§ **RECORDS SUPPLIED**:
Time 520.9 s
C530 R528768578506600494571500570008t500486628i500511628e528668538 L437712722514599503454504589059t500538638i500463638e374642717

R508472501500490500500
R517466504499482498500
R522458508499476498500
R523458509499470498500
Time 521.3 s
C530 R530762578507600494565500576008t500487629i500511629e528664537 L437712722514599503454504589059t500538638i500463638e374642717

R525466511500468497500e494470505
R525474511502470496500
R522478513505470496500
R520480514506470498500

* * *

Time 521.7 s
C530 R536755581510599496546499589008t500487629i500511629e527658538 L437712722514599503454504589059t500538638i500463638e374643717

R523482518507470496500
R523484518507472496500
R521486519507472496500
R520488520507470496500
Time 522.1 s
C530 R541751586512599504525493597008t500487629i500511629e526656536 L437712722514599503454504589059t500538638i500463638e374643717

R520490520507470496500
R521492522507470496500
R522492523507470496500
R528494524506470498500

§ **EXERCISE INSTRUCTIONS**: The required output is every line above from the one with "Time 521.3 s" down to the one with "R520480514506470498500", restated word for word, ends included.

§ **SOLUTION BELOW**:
Time 521.3 s
C530 R530762578507600494565500576008t500487629i500511629e528664537 L437712722514599503454504589059t500538638i500463638e374642717

R525466511500468497500e494470505
R525474511502470496500
R522478513505470496500
R520480514506470498500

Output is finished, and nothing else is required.